Analytically solvable model¶
Author: Pietro Bonfa’
This example compares simulated and analytical results for a single mu-I interaction.
For the physical aspects, see A.Yaouanc and P. de Réotier, Muon Spin Rotation, Relaxation and Resonance, Oxford University Press, 2010, chapter 7, Fig. 7.1.
[1]:
try:
from undi import MuonNuclearInteraction
except (ImportError, ModuleNotFoundError):
import sys
sys.path.append('../undi')
from undi import MuonNuclearInteraction
import matplotlib.pyplot as plt
import numpy as np
from pprint import pprint
Define physical constants.
[2]:
angtom = 1.0e-10 # m, Angstrom.
elementary_charge = 1.6021766e-19 # Elementary charge, in Coulomb = Ampere*second.
epsilon0 = 8.8541878e-12 # Vacuum permittivity, in Ampere^2*kilogram^−1*meter^−3*second^4.
h = 6.6260693e-34 # J*s, Planck's constant.
hbar = h/(2*np.pi) # J*s, reduced Planck's constant.
mu0_over_4pi = 1e-7
Define the atomic positions for muon and Al nucleus.
[3]:
mu_pos = np.array([ 0 , 0., 0.])
I_pos = np.array([ 0. , 0., 1.0])
gamma_mu = 2 * np.pi * 135.55e6
# Taking Al values, any number would do herei,
gamma_I = 6.976e7
I = 5/2 # spin of Al
Quadrupole_moment_I = 0.1466e-28 # m^2, quadrupole moment of Al.
wd = 0.11e6 # s^-1
wd_to_d = np.cbrt((mu0_over_4pi) * gamma_mu * gamma_I * hbar / wd)
omega_E = 1.1e6 # s^-1
omega_E_to_Vzz = omega_E * hbar * 4 * I * (2*I -1) / (Quadrupole_moment_I * elementary_charge)

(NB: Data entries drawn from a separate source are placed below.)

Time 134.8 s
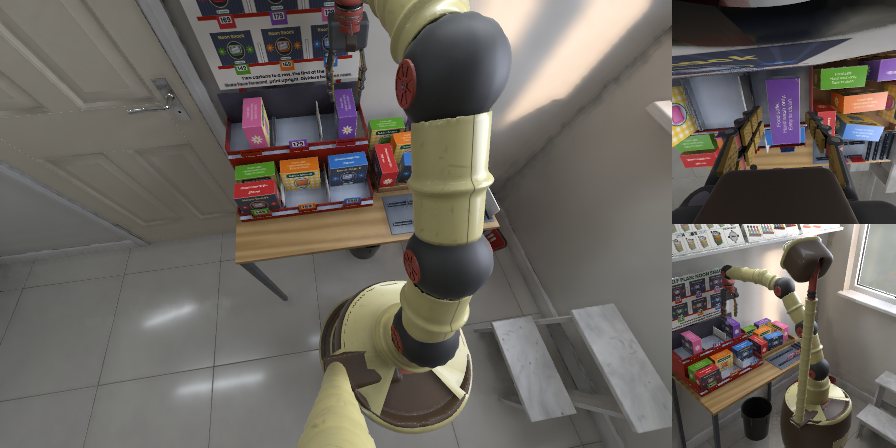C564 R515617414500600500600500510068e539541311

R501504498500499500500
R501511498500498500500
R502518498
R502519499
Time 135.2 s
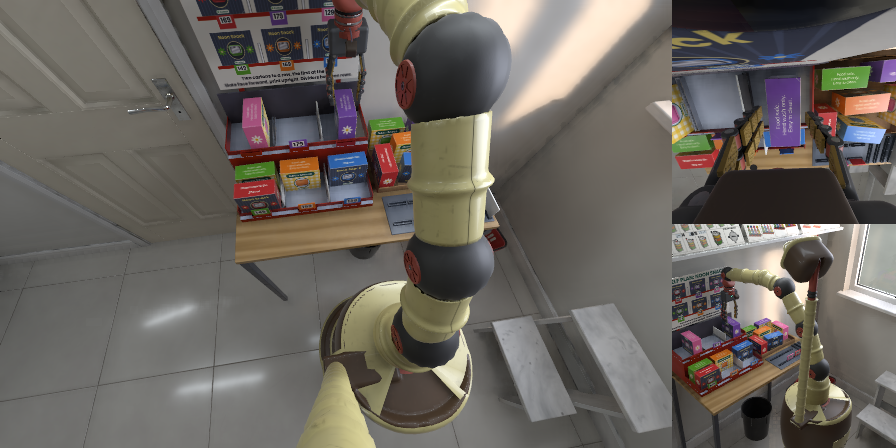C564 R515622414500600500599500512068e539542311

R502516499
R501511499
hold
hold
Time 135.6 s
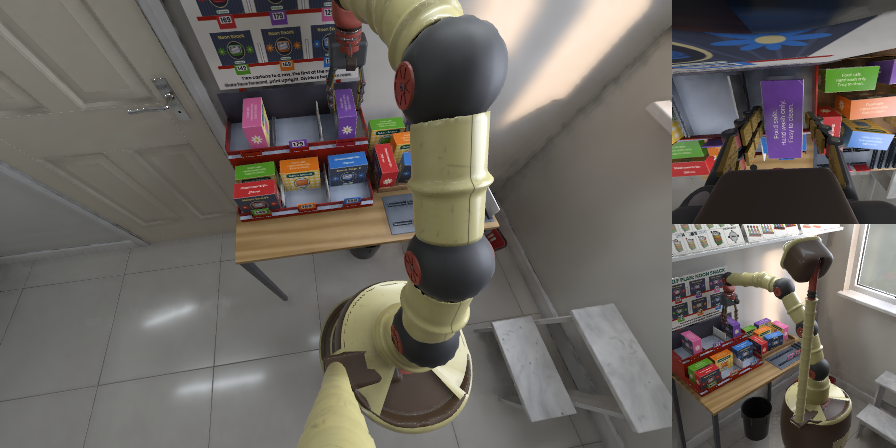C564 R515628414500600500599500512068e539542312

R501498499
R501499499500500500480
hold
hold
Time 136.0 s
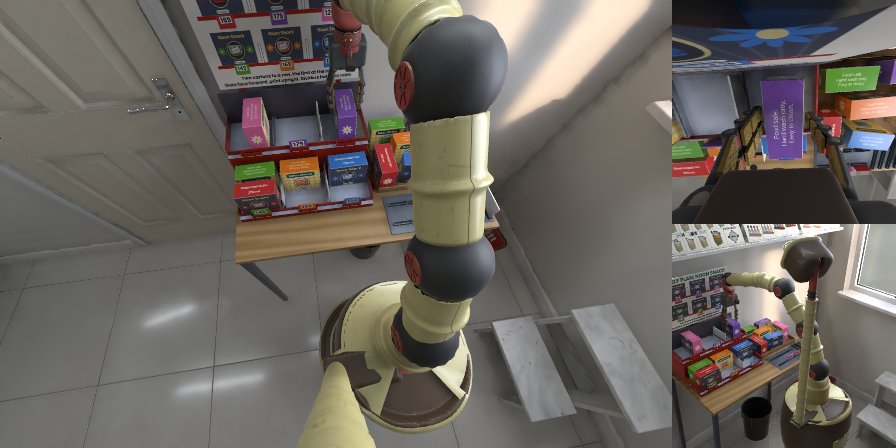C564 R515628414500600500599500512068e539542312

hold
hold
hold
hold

# scale distance to get the expected omega_d
I_pos *= wd_to_d
Define the atomic structure. Note that positions are rotated first and then transformed into Cartesian coordinates and SI units.
[4]:
def gen_radial_EFG(p_mu, p_N, Vzz):
x=p_N-p_mu
n = np.linalg.norm(x)
x /= n; r = 1. # keeping formula below for clarity
return Vzz * ( (3.*np.outer(x,x)-np.eye(3)*(r**2))/r**5 ) * 0.5
# Final note, the last 0.5 is required since
# that the formula
# ( (3.*np.outer(x,x)-np.eye(3)*(r**2))/r**5 )
#
# would give for p_mu=np.array([0,0,0.]) and p_N=np.array([0,0,1.])
#
# array([[ 1., -0., -0.],
# [-0., 1., -0.],
# [-0., -0., -2.]])
#
# thus the largest eigenvalue is 2 (absolute value is intended),
# that multiplied by Vzz would give 2Vzz.
atoms = [
{'Position': mu_pos,
'Label': 'mu'
},
{'Position': I_pos,
'Label': '27Al',
'Spin' : I,
#'OmegaQmu': 3*omega_E
'EFGTensor': gen_radial_EFG(mu_pos, I_pos, omega_E_to_Vzz),
'ElectricQuadrupoleMoment': Quadrupole_moment_I
}
]
np.set_printoptions(precision=4)
pprint(atoms)
[{'Label': 'mu', 'Position': array([0., 0., 0.])},
{'EFGTensor': array([[-9.8777e+20, 0.0000e+00, 0.0000e+00],
[ 0.0000e+00, -9.8777e+20, 0.0000e+00],
[ 0.0000e+00, 0.0000e+00, 1.9755e+21]]),
'ElectricQuadrupoleMoment': 1.466e-29,
'Label': '27Al',
'Position': array([0.0000e+00, 0.0000e+00, 1.7859e-10]),
'Spin': 2.5}]
Polarization function.¶
Compute the polarisation function for various longitudinal fields
[5]:
steps = 200
tlist = np.linspace(0, 20e-6, steps) # Time scale, in seconds.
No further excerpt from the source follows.